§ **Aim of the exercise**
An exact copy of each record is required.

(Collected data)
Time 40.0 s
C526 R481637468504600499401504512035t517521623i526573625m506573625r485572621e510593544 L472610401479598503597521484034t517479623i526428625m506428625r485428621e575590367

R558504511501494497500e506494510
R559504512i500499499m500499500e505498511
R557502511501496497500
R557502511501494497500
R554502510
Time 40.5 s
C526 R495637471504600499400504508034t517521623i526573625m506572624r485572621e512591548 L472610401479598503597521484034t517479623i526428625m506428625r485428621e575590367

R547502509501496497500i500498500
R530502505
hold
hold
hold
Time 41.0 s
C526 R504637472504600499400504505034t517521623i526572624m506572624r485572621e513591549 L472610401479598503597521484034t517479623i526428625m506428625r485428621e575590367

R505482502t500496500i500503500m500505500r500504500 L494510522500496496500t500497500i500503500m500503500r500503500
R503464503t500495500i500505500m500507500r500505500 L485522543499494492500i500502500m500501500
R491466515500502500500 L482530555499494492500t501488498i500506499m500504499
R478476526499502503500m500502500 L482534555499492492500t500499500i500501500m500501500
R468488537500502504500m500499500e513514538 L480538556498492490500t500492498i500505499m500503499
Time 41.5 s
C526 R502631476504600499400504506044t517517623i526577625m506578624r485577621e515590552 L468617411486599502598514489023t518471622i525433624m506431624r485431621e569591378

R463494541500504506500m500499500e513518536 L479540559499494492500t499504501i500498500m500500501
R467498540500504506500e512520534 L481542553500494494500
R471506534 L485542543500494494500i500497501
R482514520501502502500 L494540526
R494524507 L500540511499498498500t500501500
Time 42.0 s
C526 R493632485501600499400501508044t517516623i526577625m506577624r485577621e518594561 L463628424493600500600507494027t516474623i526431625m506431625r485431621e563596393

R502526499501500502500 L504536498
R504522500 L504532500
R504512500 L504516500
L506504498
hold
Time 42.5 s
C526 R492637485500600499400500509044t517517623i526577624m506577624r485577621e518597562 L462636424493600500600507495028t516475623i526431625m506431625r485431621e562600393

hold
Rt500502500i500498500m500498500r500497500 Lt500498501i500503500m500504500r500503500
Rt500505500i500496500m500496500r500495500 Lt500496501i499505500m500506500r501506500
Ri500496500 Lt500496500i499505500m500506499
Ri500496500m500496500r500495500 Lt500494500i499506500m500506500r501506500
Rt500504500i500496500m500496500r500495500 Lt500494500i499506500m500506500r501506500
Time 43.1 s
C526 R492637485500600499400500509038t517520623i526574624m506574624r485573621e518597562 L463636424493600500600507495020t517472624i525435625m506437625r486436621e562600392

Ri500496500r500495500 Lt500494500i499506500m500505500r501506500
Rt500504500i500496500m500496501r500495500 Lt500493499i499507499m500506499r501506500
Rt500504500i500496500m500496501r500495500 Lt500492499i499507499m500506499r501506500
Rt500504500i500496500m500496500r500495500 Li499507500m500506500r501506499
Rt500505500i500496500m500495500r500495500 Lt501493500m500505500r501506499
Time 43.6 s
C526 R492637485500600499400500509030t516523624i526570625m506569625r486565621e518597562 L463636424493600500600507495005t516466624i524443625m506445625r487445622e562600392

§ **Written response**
Time 40.0 s
C526 R481637468504600499401504512035t517521623i526573625m506573625r485572621e510593544 L472610401479598503597521484034t517479623i526428625m506428625r485428621e575590367

R558504511501494497500e506494510
R559504512i500499499m500499500e505498511
R557502511501496497500
R557502511501494497500
R554502510
Time 40.5 s
C526 R495637471504600499400504508034t517521623i526573625m506572624r485572621e512591548 L472610401479598503597521484034t517479623i526428625m506428625r485428621e575590367

R547502509501496497500i500498500
R530502505
hold
hold
hold
Time 41.0 s
C526 R504637472504600499400504505034t517521623i526572624m506572624r485572621e513591549 L472610401479598503597521484034t517479623i526428625m506428625r485428621e575590367

R505482502t500496500i500503500m500505500r500504500 L494510522500496496500t500497500i500503500m500503500r500503500
R503464503t500495500i500505500m500507500r500505500 L485522543499494492500i500502500m500501500
R491466515500502500500 L482530555499494492500t501488498i500506499m500504499
R478476526499502503500m500502500 L482534555499492492500t500499500i500501500m500501500
R468488537500502504500m500499500e513514538 L480538556498492490500t500492498i500505499m500503499
Time 41.5 s
C526 R502631476504600499400504506044t517517623i526577625m506578624r485577621e515590552 L468617411486599502598514489023t518471622i525433624m506431624r485431621e569591378

R463494541500504506500m500499500e513518536 L479540559499494492500t499504501i500498500m500500501
R467498540500504506500e512520534 L481542553500494494500
R471506534 L485542543500494494500i500497501
R482514520501502502500 L494540526
R494524507 L500540511499498498500t500501500
Time 42.0 s
C526 R493632485501600499400501508044t517516623i526577625m506577624r485577621e518594561 L463628424493600500600507494027t516474623i526431625m506431625r485431621e563596393

R502526499501500502500 L504536498
R504522500 L504532500
R504512500 L504516500
L506504498
hold
Time 42.5 s
C526 R492637485500600499400500509044t517517623i526577624m506577624r485577621e518597562 L462636424493600500600507495028t516475623i526431625m506431625r485431621e562600393

hold
Rt500502500i500498500m500498500r500497500 Lt500498501i500503500m500504500r500503500
Rt500505500i500496500m500496500r500495500 Lt500496501i499505500m500506500r501506500
Ri500496500 Lt500496500i499505500m500506499
Ri500496500m500496500r500495500 Lt500494500i499506500m500506500r501506500
Rt500504500i500496500m500496500r500495500 Lt500494500i499506500m500506500r501506500
Time 43.1 s
C526 R492637485500600499400500509038t517520623i526574624m506574624r485573621e518597562 L463636424493600500600507495020t517472624i525435625m506437625r486436621e562600392

Ri500496500r500495500 Lt500494500i499506500m500505500r501506500
Rt500504500i500496500m500496501r500495500 Lt500493499i499507499m500506499r501506500
Rt500504500i500496500m500496501r500495500 Lt500492499i499507499m500506499r501506500
Rt500504500i500496500m500496500r500495500 Li499507500m500506500r501506499
Rt500505500i500496500m500495500r500495500 Lt501493500m500505500r501506499
Time 43.6 s
C526 R492637485500600499400500509030t516523624i526570625m506569625r486565621e518597562 L463636424493600500600507495005t516466624i524443625m506445625r487445622e562600392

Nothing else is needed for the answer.